Limiting the bandwidth for the sake of stability.

> But when I flipped the page from the VCO to the VCF I said "WHAT THE
> HELL IS THAT!?".  Eventually figured out that it's one of these OTA
> things.
> 
> Anyway, I'm having difficulty figuring out how they work.  Wikipedia
> gave me an equation for the open-loop gain (Iout = Vdiff*gm), but that
> doesn't tell me at all what Iabc or Ibias are for at all, and doesn't
> help much with solving a circuit. Based on the ASM-1 VCF schematic, Iabc
> is the part that actually does the "VC" in "VCF"!

The Iout = Vdiff*gm part is the magical transconductance part, but OTA 
has a twist to it... the gm part can be varied by a current, the Iabc 
current.

Thus, the effective formula becomes Iout = Vdiff*Iabc*const.

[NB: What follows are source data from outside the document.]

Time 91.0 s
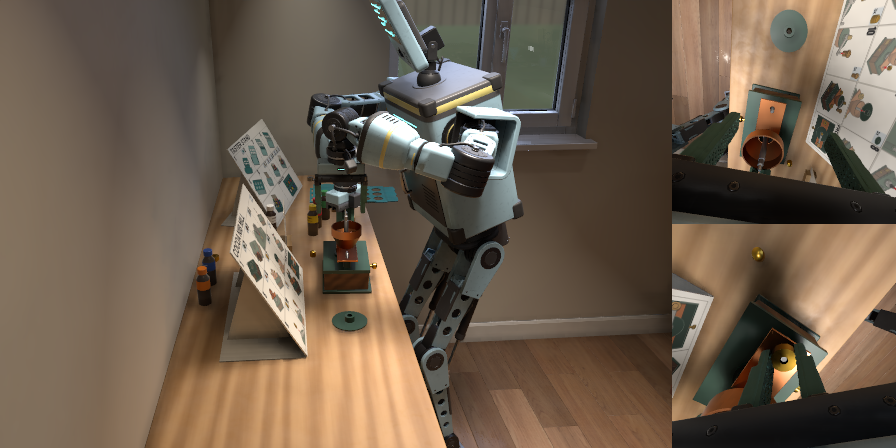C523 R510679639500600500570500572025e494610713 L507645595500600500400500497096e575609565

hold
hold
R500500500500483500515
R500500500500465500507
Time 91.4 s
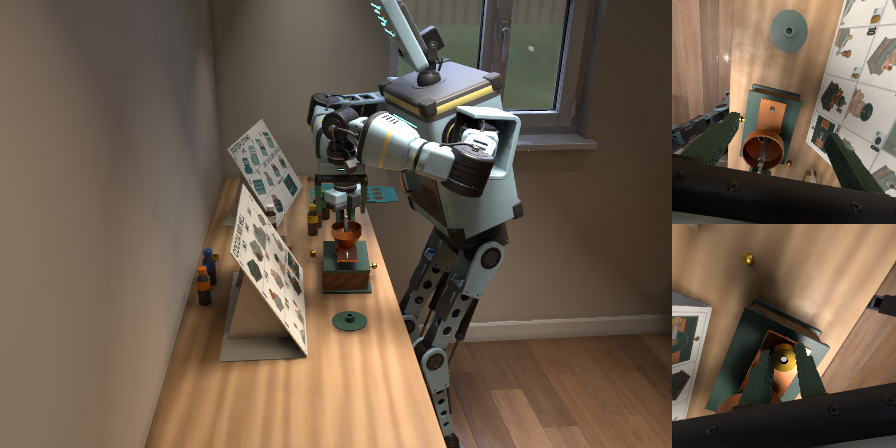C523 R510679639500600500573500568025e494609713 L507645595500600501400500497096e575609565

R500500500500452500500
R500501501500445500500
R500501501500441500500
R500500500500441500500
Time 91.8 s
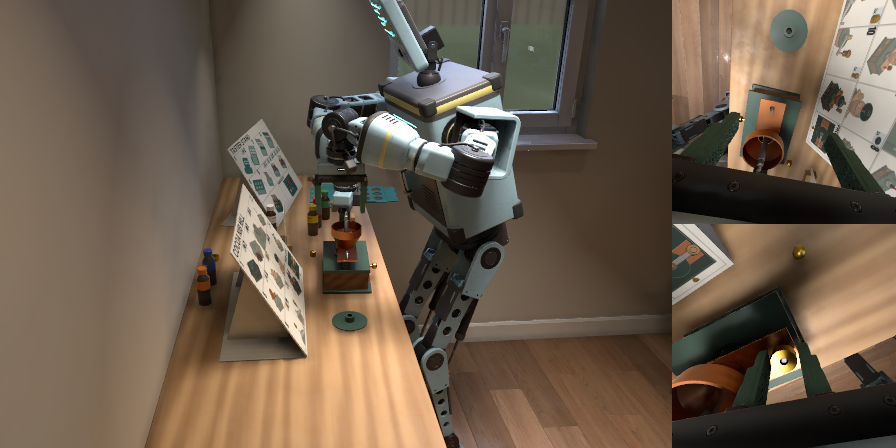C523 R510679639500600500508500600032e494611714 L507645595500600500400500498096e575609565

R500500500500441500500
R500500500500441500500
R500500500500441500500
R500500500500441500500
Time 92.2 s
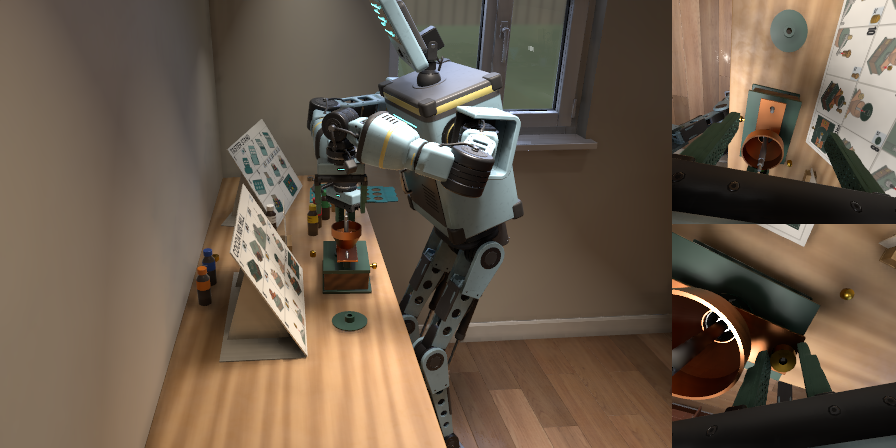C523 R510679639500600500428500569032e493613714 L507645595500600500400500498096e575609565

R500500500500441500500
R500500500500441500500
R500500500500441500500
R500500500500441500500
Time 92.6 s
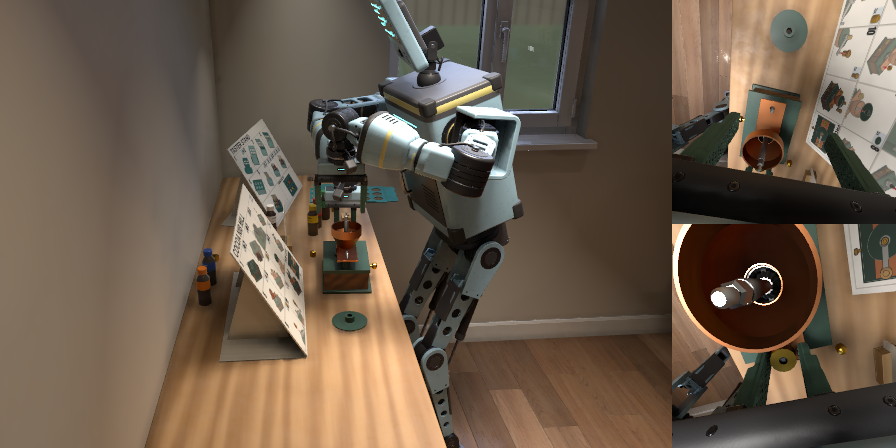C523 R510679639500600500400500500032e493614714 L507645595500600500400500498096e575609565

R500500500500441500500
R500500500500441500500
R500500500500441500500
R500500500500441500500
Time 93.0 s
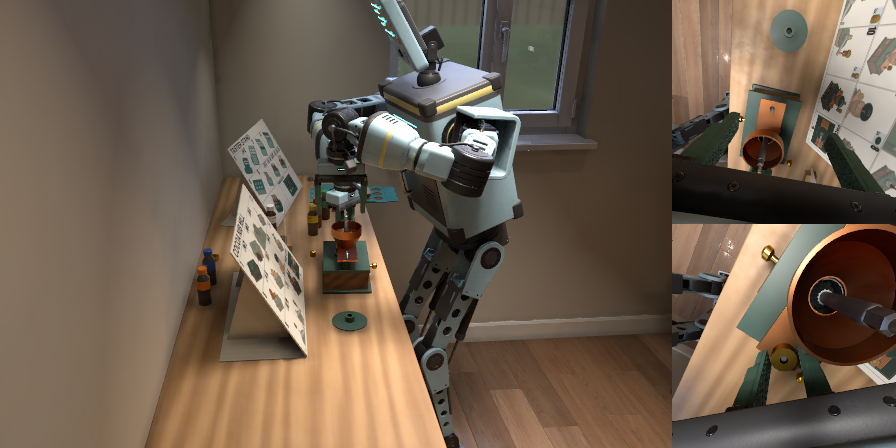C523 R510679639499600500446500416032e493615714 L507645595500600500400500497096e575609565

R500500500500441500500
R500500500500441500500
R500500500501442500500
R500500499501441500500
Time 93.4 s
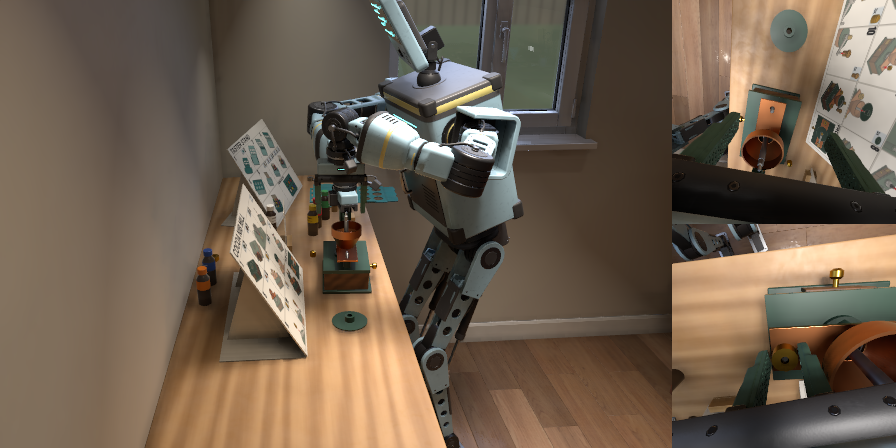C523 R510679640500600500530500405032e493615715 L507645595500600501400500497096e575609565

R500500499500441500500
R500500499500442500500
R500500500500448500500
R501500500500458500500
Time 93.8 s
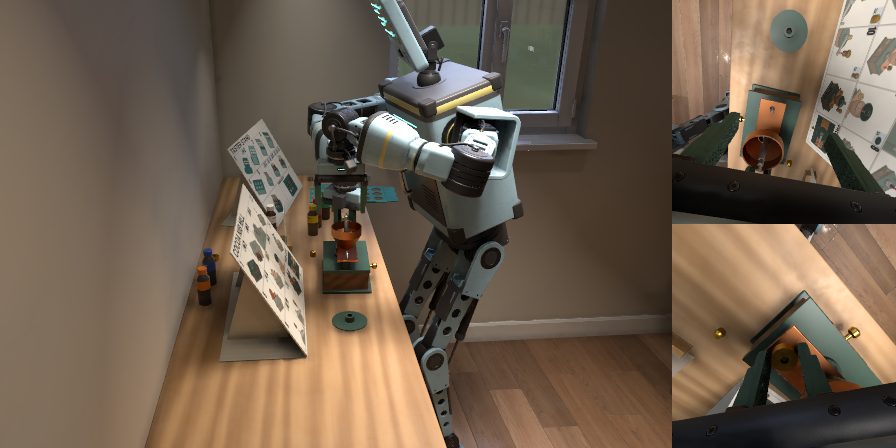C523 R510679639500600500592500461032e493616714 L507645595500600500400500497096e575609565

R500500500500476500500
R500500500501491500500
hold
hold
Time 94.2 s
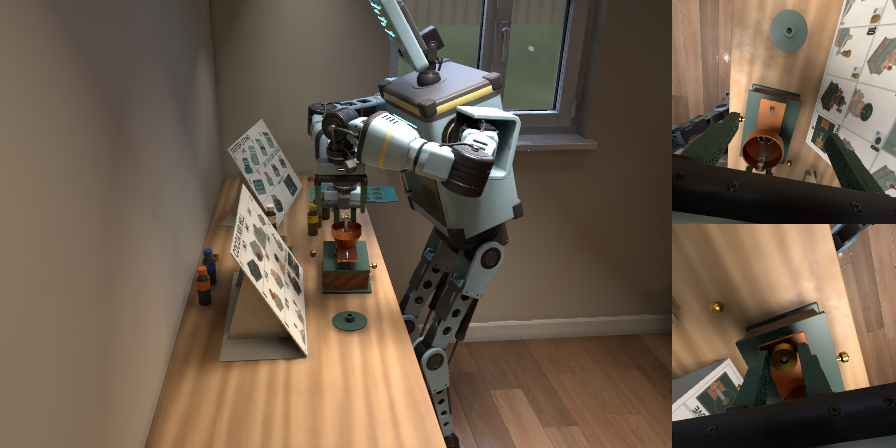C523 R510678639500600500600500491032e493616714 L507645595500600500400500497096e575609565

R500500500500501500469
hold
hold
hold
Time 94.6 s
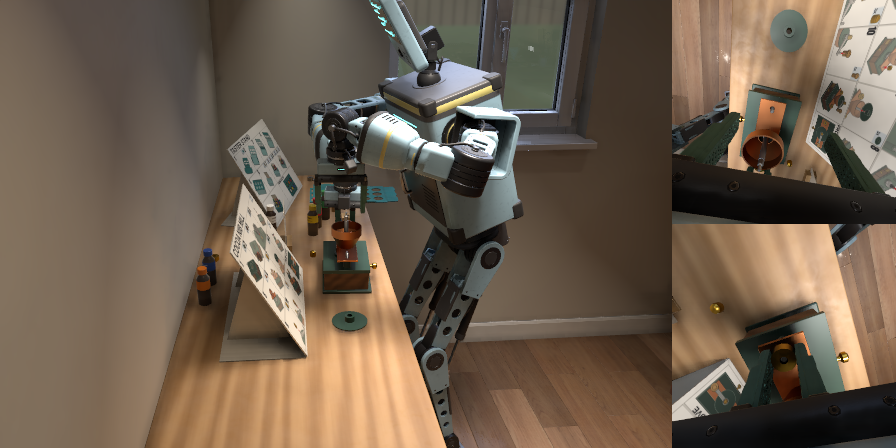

The input 
voltage will flipp the direction of the output current but the Iabc 
current does not allow it, it only scales the output linearly (well... 
nothing is really linear but as the basic concept).

> So, yeah.  How exactly do these things work and/or does anyone know of
> a good website/book that explains them thoroughly?

Not too complex. Behaves like a current-controlled resistor when looking 
into a virtual ground, which is what they do in the VCF.